London prime property price growth stabilises

Price growth in prime central London has paused, according to real estate advisor, Savills, but high sales volumes point to continued demand despite the uncertain economic backdrop.  

The latest index results from Savills for Q3 2022 reveals that prices remained all but flat on the quarter, down by -0.2%, and annual growth has slowed to +2.3%.

However, the highest value properties continue to significantly outperform as unique quality homes in the capital remain a sought-after commodity to both domestic and overseas buyers – with properties valued at over £10 million growing by +4.3% already this year.

Frances McDonald, research analyst for Savills, said: “Prime markets are typically driven more by wealth generation and equity, rather than debt, and are better equipped to deal with recent rate rises. This has continued to support strong activity in these markets.

“Indeed in September this year, across London the number of sales of £1 million-plus homes were more than 50% above the pre-pandemic norm for the same month.”

In addition to this, outer prime London locations also fared slightly better, seeing +0.7% growth on the quarter and +4.3% on the year, in line with the +4.4% annual growth recorded in Q2 2022. 

The prime housing markets of north and east London, including Hackney (+3.6%) and Shoreditch (+1.7%), were the strongest performers in the quarter.

These parts of London were typically less favoured by buyers during the pandemic ‘race for space’ but have recently benefitted from a return in demand for urban living.

By contrast values in the leafier prime markets of South West London rose by just 0.3% in the quarter, the lowest quarterly price growth seen in this region in two years.

This comes as increasing interest rates was cited by over half (55%) of Savills agents as the biggest concern for London buyers, overtaking lack of stock (30%) for the first time this year.

As a result, the majority of agents (82%) say that they have seen buyers’ budgets decrease over the past three months.

McDonald added: “The prime markets are not immune to financial uncertainty and as economic headwinds continue to gather; we can expect to see some reduction in budgets.

“This will ultimately mean that we see the heat come out of the domestic prime market in the short term, and a further delay to the long-awaited recovery of prime central London.

“However, recent volatility in financial markets means that there is significant opportunity for overseas buyers who we have seen gradually return to this market. 

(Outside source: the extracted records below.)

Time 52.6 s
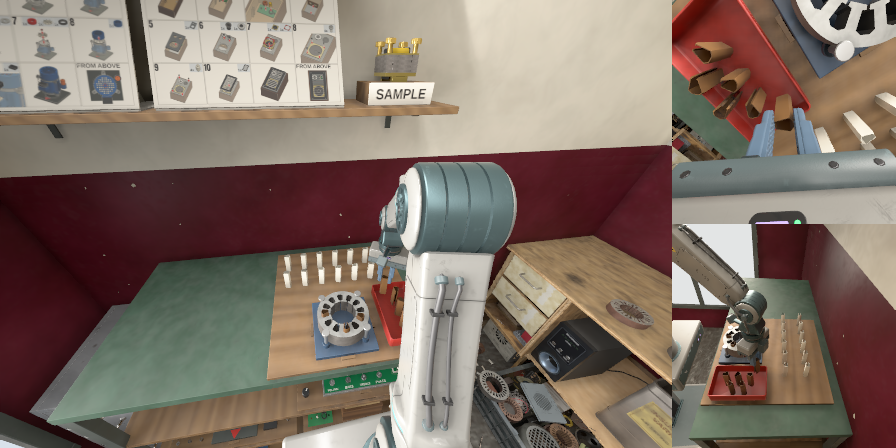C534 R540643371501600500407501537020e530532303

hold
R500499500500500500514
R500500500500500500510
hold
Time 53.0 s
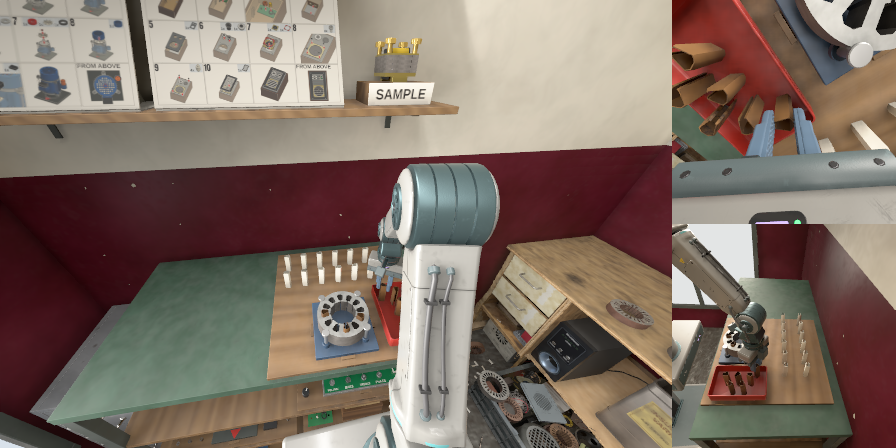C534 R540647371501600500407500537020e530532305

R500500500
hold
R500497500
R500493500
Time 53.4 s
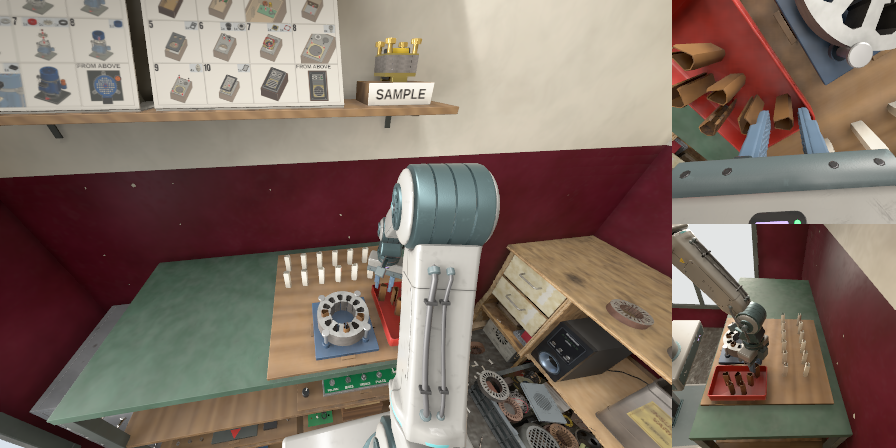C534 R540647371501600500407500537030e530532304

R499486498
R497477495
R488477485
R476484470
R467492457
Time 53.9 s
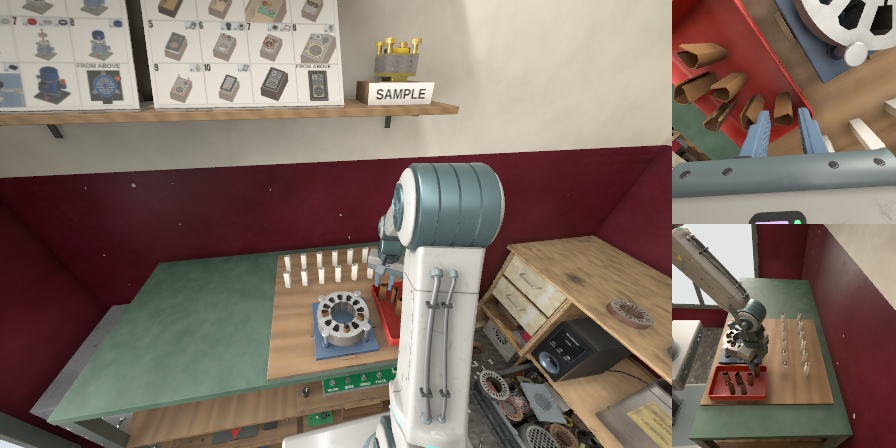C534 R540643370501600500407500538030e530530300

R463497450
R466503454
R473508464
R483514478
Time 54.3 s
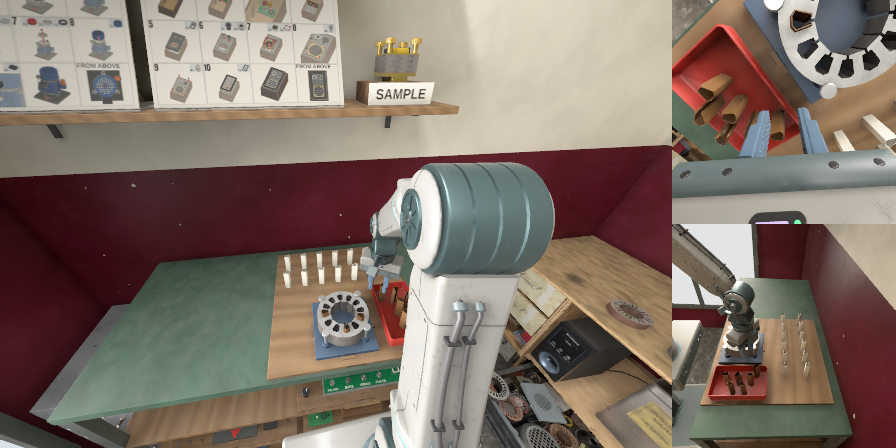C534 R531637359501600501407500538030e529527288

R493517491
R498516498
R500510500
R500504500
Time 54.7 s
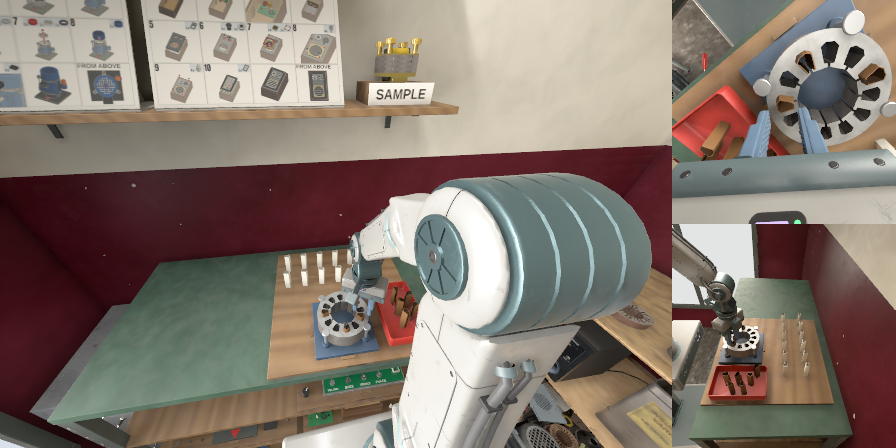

“On average across September, average prime central London prices were discounted by -45% compared with the 2014 peak, once the US$ exchange rate is taken into account.

“We are already starting to see a gap widening between buyer budgets and seller expectations.

“Realistic pricing will be vital for sellers to remain competitive over this period of uncertainty, though best in class should continue to attract competitive bidding.”